Proxy voting advisers Glass Lewis and Institutional Shareholder Services (ISS) have suggested Ritchie Bros. Auctioneers shareholders vote down the proposed acquisition of U.S. auto retailer IAA, a $6-billion merger that has pitted activist investors against each other.
In a report viewed by Insightia, Glass Lewis was skeptical that the combined company could deliver the projected synergies and said the transaction may ‘‘ultimately destroy value’’ for existing Ritchie Bros. shareholders, adding that the company remaining independent could be ‘‘the better risk-adjusted’’ scenario for those investors.
ISS raised similar concerns about the deal, saying in a note reviewed by Insightia that Ritchie Bros.’ “strong standalone prospects, proven over a period of time through robust performance, offer a better understood and verified path to shareholder value creation.”

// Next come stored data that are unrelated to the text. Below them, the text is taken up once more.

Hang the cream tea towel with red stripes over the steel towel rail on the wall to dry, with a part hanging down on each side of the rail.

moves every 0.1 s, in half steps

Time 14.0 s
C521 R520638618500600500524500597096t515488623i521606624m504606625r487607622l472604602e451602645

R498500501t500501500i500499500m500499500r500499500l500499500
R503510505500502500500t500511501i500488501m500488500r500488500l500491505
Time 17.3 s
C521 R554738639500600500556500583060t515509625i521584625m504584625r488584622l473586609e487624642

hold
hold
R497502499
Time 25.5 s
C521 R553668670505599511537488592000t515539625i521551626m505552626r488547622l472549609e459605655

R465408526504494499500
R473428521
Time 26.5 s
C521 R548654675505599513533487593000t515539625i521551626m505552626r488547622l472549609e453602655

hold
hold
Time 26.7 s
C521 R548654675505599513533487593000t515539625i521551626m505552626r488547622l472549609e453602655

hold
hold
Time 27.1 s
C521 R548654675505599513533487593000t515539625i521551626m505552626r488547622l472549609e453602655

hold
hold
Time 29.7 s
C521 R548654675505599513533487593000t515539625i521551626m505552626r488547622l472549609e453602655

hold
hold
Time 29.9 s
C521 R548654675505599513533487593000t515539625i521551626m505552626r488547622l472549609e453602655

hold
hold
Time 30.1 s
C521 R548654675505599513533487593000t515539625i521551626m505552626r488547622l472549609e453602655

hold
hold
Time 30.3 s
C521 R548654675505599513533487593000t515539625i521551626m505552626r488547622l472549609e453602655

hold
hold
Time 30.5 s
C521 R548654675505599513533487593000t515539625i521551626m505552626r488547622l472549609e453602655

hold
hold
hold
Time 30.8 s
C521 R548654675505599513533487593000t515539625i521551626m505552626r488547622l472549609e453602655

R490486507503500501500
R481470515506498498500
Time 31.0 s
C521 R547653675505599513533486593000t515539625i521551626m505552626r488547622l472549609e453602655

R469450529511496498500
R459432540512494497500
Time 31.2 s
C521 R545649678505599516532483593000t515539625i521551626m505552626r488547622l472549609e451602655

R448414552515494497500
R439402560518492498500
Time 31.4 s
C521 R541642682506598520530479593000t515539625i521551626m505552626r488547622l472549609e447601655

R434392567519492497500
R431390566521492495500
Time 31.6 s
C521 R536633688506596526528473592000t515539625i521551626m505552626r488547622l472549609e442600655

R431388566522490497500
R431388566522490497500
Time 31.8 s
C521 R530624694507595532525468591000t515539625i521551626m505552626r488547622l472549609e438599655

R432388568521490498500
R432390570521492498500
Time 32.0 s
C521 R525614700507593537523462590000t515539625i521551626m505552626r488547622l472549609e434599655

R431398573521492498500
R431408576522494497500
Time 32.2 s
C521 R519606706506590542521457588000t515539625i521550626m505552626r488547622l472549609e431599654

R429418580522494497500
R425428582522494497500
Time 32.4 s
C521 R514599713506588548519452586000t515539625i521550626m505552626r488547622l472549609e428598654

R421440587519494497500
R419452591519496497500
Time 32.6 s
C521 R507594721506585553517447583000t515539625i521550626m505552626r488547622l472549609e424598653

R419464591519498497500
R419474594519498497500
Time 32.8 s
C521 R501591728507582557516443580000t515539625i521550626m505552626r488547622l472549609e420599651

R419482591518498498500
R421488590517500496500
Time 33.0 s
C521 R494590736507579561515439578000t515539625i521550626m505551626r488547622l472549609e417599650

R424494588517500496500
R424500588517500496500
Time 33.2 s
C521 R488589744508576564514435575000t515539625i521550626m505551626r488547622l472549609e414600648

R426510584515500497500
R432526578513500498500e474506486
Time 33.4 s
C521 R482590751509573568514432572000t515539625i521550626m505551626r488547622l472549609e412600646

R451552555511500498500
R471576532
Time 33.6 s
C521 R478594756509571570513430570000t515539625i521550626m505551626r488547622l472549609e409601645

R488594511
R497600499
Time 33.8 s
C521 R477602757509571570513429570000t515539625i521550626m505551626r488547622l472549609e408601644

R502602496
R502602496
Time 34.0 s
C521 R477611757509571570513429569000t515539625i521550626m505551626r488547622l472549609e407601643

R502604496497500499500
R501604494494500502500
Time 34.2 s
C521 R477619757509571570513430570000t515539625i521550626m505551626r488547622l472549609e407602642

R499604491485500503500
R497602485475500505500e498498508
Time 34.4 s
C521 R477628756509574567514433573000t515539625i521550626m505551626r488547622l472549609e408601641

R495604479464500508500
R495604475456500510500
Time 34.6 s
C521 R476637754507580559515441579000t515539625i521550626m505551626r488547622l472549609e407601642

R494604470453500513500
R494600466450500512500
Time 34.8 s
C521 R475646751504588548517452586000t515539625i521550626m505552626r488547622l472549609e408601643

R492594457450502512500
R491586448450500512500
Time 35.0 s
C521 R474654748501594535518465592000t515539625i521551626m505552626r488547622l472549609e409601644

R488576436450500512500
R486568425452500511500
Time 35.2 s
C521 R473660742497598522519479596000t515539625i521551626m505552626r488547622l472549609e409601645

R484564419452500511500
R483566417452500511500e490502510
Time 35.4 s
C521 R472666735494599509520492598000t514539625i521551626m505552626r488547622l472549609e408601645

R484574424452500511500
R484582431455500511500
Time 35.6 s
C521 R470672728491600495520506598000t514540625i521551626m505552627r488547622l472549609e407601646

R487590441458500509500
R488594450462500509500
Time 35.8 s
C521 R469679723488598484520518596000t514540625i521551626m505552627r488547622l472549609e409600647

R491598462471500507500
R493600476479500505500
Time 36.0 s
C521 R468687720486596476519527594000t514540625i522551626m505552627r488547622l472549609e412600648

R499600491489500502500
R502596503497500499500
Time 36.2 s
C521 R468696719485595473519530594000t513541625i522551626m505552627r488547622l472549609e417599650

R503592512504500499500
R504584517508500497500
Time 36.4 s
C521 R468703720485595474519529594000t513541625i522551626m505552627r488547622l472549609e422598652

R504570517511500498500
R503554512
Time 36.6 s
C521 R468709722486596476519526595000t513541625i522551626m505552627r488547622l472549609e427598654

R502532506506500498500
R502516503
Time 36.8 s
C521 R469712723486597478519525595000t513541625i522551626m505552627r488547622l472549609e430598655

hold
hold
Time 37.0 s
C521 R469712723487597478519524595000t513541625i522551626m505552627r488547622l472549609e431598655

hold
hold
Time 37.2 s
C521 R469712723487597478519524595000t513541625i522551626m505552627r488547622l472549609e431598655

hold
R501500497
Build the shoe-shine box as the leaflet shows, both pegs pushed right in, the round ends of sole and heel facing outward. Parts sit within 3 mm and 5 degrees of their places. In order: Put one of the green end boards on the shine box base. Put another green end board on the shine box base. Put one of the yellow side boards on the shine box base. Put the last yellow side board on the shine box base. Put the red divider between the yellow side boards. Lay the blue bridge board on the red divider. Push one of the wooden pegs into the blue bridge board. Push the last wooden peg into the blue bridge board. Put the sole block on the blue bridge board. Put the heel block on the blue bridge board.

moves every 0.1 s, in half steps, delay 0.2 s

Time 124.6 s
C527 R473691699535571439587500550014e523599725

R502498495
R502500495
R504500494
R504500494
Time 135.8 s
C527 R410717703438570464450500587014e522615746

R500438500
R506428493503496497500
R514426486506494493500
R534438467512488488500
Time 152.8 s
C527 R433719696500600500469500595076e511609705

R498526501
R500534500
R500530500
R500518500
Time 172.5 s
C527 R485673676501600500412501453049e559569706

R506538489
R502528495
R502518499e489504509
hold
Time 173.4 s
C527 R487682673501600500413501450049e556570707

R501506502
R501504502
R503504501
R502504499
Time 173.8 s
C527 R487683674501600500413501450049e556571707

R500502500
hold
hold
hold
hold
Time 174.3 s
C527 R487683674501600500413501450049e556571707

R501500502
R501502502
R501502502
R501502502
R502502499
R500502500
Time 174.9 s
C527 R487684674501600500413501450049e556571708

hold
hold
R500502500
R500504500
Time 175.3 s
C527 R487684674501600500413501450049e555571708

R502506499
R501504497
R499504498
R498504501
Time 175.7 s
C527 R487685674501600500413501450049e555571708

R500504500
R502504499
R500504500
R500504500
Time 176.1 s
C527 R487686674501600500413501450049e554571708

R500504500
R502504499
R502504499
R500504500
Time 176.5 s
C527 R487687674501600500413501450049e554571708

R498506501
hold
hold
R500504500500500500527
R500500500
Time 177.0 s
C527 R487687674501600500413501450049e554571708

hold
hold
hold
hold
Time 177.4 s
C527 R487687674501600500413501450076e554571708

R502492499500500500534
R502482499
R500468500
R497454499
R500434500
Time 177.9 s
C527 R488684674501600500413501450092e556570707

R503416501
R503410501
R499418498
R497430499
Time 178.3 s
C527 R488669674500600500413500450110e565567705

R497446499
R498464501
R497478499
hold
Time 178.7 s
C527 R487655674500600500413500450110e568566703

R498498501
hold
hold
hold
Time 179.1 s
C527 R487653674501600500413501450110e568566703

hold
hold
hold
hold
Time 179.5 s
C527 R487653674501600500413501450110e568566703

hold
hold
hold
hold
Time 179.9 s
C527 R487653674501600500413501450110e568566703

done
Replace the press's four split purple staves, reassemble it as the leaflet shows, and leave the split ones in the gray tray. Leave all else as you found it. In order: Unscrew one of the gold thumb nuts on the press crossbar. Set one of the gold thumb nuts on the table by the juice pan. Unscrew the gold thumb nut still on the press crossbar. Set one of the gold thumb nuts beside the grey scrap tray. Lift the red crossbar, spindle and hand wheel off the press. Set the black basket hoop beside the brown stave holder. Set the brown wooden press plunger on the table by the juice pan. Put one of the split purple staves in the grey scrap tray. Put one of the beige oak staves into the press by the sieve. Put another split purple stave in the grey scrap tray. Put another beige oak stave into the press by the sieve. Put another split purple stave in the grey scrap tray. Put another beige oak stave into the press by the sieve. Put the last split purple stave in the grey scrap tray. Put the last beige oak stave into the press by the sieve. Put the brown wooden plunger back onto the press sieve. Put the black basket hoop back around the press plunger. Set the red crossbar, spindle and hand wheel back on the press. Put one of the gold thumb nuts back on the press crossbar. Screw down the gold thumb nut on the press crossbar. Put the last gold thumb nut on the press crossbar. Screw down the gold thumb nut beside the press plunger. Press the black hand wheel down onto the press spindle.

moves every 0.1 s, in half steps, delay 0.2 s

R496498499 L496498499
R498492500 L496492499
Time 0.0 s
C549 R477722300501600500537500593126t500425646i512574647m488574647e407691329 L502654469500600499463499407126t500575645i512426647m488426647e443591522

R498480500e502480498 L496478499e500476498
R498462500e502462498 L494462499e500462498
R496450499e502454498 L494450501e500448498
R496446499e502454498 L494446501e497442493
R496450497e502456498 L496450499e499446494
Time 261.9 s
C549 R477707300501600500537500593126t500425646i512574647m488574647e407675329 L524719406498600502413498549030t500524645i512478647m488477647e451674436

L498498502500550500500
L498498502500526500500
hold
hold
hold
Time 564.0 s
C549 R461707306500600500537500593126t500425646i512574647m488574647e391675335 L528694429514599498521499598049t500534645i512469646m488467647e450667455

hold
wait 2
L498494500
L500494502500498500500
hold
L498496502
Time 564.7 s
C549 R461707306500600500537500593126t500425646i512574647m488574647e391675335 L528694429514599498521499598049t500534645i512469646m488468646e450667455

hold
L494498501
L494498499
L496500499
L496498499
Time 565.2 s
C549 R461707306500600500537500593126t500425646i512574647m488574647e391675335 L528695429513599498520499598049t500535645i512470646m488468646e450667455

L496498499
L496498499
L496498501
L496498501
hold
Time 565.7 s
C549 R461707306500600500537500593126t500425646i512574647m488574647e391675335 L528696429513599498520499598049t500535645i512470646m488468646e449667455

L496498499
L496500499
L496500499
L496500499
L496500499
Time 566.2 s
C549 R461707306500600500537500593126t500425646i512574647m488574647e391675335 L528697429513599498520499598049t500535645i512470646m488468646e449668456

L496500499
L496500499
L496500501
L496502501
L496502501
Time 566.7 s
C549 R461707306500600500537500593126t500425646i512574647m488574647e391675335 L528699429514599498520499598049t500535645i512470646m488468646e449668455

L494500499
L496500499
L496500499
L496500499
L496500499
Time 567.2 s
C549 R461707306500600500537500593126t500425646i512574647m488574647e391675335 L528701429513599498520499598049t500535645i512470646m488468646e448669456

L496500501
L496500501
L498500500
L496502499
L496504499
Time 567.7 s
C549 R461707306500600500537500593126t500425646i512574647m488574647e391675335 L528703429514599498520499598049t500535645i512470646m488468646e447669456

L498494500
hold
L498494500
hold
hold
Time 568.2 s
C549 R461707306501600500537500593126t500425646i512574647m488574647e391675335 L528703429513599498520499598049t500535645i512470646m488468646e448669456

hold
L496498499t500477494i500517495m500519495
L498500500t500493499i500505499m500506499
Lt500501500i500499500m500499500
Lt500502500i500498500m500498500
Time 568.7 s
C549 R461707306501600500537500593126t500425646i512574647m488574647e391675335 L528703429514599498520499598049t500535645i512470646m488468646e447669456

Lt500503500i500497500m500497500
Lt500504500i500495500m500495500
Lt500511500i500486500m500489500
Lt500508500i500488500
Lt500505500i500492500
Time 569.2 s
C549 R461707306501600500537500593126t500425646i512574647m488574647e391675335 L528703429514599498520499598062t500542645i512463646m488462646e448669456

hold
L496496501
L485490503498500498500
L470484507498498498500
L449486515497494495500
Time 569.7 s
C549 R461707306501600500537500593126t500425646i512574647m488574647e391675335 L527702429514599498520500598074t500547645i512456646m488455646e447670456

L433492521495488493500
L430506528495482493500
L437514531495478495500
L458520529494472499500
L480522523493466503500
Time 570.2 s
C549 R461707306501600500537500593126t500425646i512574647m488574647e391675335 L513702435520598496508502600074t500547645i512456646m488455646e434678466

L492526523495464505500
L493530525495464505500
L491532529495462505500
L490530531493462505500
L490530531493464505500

IAA’s stock fell 7% Monday to $38.32, more than $6 below the cash-and-stock takeover offer. Ritchie Bros. shares closed up 3.1%.
Ritchie Bros. was quick to react to the verdicts, saying in a statement Monday that the combination ‘‘is expected to unlock substantial additional value that neither Ritchie Bros. nor IAA could achieve on its own, and we are confident in our ability to realize it.’’ The Candian company sees between $350 million and $900 million in total adjusted EBITDA growth opportunities in the deal.
The voting recommendations from Glass Lewis and ISS are a boon for Luxor Capital and other investors pushing against the deal, which is slated for a vote on March 14. Eminence Capital, Deep Field Asset Management, and asset manager Janus Henderson are also opposing the merger while activist firm Ancora Advisors, Independent Franchise Partners, and Eagle Asset Management are among its backers.
In a statement Monday afternoon, Ritchie Bros. 4.2% holder Luxor said the Glass Lewis and ISS reports are a ”clear rebuke” of the strategic rationale of the merger, adding that it now expects investors to ”overwhelmingly” vote against the ”flawed and ill-advised” tie-up.
Ancora, a 4% shareholder in IAA, recently took a small stake in Ritchie Bros. and issued several materials slamming Luxor and accusing the rival activist of trying to derail the deal to make a profit from an alleged short position in IAA.
Starboard Value joined the fray in January with a $500-million investment deal with Ritchie Bros. that some investors including Luxor called out for shortchanging the Canadian company’s shareholders. In its note, ISS said there are “lingering questions” about the Starboard deal.